En cette fin d’année 2015 marquée par un nombre record de victimes du terrorisme partout dans le monde, avec Daesh et Boko Haram en nouveaux leaders de l’horreur, trois provinces libyennes sont régentées par des combattants que l’auteur juge « aguerris » et très éloignés des profils des Salah Abdeslam et consorts, originellement petites frappes, influençables et corvéables à merci. Lesdits combattants ont, comme en Syrie et comme en Irak, tiré pleinement parti du chaos et de divisions politiques qui paraissent aujourd’hui bien dérisoires au regard des enjeux et des risques encourus. Bien implantés, « ils représentent les nouvelles structures d’un État qui a disparu dans les décombres de la guerre civile », résume l’auteur.

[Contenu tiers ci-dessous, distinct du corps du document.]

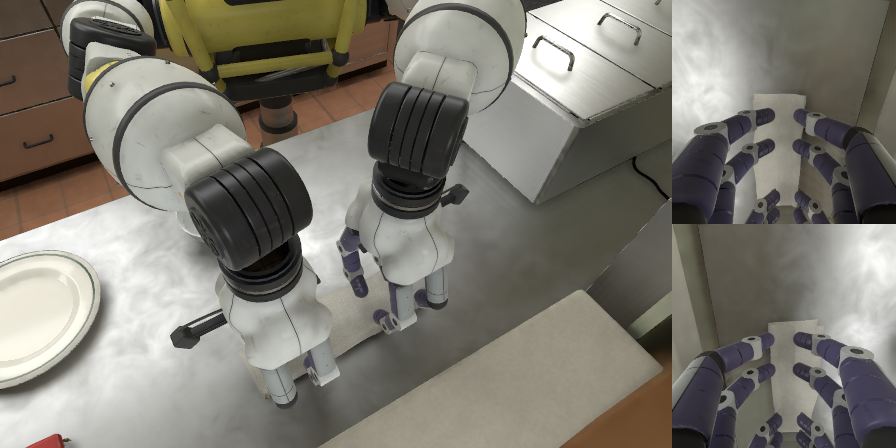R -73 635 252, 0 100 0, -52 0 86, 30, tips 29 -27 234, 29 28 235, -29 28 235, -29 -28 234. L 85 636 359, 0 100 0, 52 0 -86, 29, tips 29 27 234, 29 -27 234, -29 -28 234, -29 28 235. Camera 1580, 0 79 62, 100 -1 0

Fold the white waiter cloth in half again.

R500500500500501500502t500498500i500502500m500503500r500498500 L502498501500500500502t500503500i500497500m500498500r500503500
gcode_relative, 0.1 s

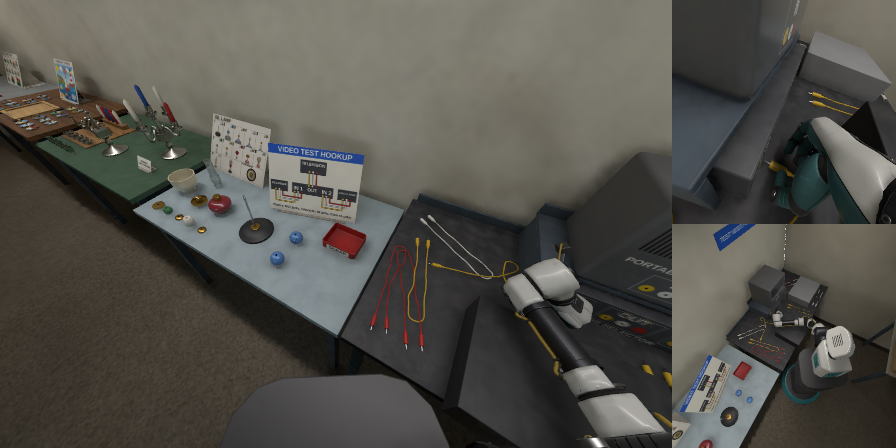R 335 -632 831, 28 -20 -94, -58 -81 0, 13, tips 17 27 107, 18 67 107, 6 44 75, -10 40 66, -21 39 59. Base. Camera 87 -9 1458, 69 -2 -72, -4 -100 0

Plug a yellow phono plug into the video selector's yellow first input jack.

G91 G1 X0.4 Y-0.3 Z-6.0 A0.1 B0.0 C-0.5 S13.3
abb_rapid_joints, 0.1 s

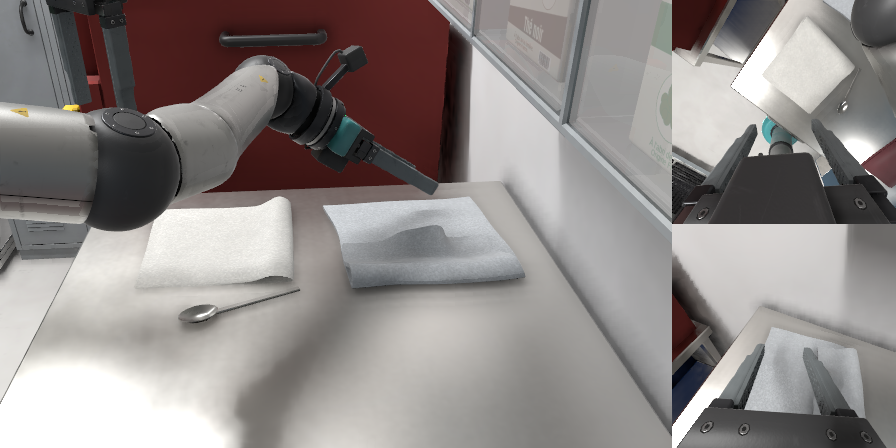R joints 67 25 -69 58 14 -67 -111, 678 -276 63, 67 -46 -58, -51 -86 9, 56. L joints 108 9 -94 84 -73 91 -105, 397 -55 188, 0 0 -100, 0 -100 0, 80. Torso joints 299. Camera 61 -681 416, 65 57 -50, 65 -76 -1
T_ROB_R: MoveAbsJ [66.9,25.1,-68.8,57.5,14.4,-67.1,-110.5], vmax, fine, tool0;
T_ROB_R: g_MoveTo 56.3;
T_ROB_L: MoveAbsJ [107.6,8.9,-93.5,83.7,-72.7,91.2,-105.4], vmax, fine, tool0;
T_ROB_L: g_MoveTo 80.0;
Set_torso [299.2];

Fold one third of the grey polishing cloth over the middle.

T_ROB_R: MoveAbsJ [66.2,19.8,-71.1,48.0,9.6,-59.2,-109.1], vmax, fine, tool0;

De quoi inquiéter les groupes terroristes concurrents de Daesh, dont les effectifs fondent à mesure que l’Etat islamique engrange des succès et qui réussit à séduire jusqu’au Soudan et au Yémen. De quoi surtout susciter des inquiétudes supplémentaires en Europe, continent vieillissant, ingénu et dépassé, dont les failles en matière de lutte antiterroriste sont désormais criantes. Une Europe qui apparaît plus que jamais tiraillée entre l’humanisme qui fait son essence depuis des décennies et la nécessité de ne plus ouvrir sa porte à n’importe qui, en plus de celle d’un grand nettoyage idéologique dans les frontières de ses Etats membres. De quoi enfin subodorer un avenir des plus sombres pour les pays frontaliers de la Libye, en particulier pour la Tunisie, qui paie très cher son progressisme, pendant que l’Égypte reste politiquement des plus instables.
On peut, au bout du compte, anticiper une autre vague de migrants et, peut-être, des terroristes infiltrés dans leurs rangs. Daesh a formulé une menace on ne peut plus claire en ce sens en début d’année et a explicitement pointé l’Italie. On ne peut pas dire qu’il n’a pas tenu ses funestes promesses jusqu’ici.